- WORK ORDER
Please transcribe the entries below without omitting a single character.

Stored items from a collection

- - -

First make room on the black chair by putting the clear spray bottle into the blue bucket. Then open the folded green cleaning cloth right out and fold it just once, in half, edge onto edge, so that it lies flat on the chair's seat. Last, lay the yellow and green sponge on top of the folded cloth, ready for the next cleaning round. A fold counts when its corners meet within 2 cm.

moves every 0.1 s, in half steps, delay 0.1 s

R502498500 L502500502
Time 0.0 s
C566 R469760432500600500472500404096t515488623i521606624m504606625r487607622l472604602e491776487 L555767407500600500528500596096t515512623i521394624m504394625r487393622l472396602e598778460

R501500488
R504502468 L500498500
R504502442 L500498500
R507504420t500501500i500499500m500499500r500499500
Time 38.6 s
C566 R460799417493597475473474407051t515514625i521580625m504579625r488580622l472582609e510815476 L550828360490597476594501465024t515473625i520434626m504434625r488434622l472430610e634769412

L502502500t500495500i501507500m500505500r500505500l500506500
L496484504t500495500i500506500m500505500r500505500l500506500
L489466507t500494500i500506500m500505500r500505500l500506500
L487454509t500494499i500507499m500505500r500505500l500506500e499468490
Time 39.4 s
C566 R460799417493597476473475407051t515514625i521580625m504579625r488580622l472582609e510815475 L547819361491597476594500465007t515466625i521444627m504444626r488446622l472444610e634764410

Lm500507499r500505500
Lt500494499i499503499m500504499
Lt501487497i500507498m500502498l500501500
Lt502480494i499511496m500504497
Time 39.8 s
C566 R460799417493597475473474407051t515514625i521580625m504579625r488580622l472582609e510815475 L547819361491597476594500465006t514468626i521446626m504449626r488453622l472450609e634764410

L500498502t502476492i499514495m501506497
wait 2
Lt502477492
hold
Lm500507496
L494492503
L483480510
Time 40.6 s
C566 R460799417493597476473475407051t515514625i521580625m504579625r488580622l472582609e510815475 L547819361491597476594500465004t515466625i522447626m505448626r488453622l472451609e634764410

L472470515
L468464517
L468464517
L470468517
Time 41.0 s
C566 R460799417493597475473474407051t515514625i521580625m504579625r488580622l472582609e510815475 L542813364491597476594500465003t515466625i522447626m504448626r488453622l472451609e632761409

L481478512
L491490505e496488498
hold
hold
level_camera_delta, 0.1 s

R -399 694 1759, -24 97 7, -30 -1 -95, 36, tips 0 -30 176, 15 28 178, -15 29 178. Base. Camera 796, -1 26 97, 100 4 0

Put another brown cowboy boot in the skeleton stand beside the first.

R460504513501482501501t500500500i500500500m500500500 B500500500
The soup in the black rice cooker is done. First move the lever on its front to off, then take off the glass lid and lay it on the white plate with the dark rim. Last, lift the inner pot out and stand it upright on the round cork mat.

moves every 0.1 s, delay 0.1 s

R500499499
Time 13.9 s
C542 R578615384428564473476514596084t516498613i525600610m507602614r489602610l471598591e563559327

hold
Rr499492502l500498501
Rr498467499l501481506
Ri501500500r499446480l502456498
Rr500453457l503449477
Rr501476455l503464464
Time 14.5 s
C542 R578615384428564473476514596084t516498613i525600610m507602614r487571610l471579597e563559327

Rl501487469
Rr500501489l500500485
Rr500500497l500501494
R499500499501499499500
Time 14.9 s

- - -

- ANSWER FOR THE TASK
First make room on the black chair by putting the clear spray bottle into the blue bucket. Then open the folded green cleaning cloth right out and fold it just once, in half, edge onto edge, so that it lies flat on the chair's seat. Last, lay the yellow and green sponge on top of the folded cloth, ready for the next cleaning round. A fold counts when its corners meet within 2 cm.

moves every 0.1 s, in half steps, delay 0.1 s

R502498500 L502500502
Time 0.0 s
C566 R469760432500600500472500404096t515488623i521606624m504606625r487607622l472604602e491776487 L555767407500600500528500596096t515512623i521394624m504394625r487393622l472396602e598778460

R501500488
R504502468 L500498500
R504502442 L500498500
R507504420t500501500i500499500m500499500r500499500
Time 38.6 s
C566 R460799417493597475473474407051t515514625i521580625m504579625r488580622l472582609e510815476 L550828360490597476594501465024t515473625i520434626m504434625r488434622l472430610e634769412

L502502500t500495500i501507500m500505500r500505500l500506500
L496484504t500495500i500506500m500505500r500505500l500506500
L489466507t500494500i500506500m500505500r500505500l500506500
L487454509t500494499i500507499m500505500r500505500l500506500e499468490
Time 39.4 s
C566 R460799417493597476473475407051t515514625i521580625m504579625r488580622l472582609e510815475 L547819361491597476594500465007t515466625i521444627m504444626r488446622l472444610e634764410

Lm500507499r500505500
Lt500494499i499503499m500504499
Lt501487497i500507498m500502498l500501500
Lt502480494i499511496m500504497
Time 39.8 s
C566 R460799417493597475473474407051t515514625i521580625m504579625r488580622l472582609e510815475 L547819361491597476594500465006t514468626i521446626m504449626r488453622l472450609e634764410

L500498502t502476492i499514495m501506497
wait 2
Lt502477492
hold
Lm500507496
L494492503
L483480510
Time 40.6 s
C566 R460799417493597476473475407051t515514625i521580625m504579625r488580622l472582609e510815475 L547819361491597476594500465004t515466625i522447626m505448626r488453622l472451609e634764410

L472470515
L468464517
L468464517
L470468517
Time 41.0 s
C566 R460799417493597475473474407051t515514625i521580625m504579625r488580622l472582609e510815475 L542813364491597476594500465003t515466625i522447626m504448626r488453622l472451609e632761409

L481478512
L491490505e496488498
hold
hold
level_camera_delta, 0.1 s

R -399 694 1759, -24 97 7, -30 -1 -95, 36, tips 0 -30 176, 15 28 178, -15 29 178. Base. Camera 796, -1 26 97, 100 4 0

Put another brown cowboy boot in the skeleton stand beside the first.

R460504513501482501501t500500500i500500500m500500500 B500500500
The soup in the black rice cooker is done. First move the lever on its front to off, then take off the glass lid and lay it on the white plate with the dark rim. Last, lift the inner pot out and stand it upright on the round cork mat.

moves every 0.1 s, delay 0.1 s

R500499499
Time 13.9 s
C542 R578615384428564473476514596084t516498613i525600610m507602614r489602610l471598591e563559327

hold
Rr499492502l500498501
Rr498467499l501481506
Ri501500500r499446480l502456498
Rr500453457l503449477
Rr501476455l503464464
Time 14.5 s
C542 R578615384428564473476514596084t516498613i525600610m507602614r487571610l471579597e563559327

Rl501487469
Rr500501489l500500485
Rr500500497l500501494
R499500499501499499500
Time 14.9 s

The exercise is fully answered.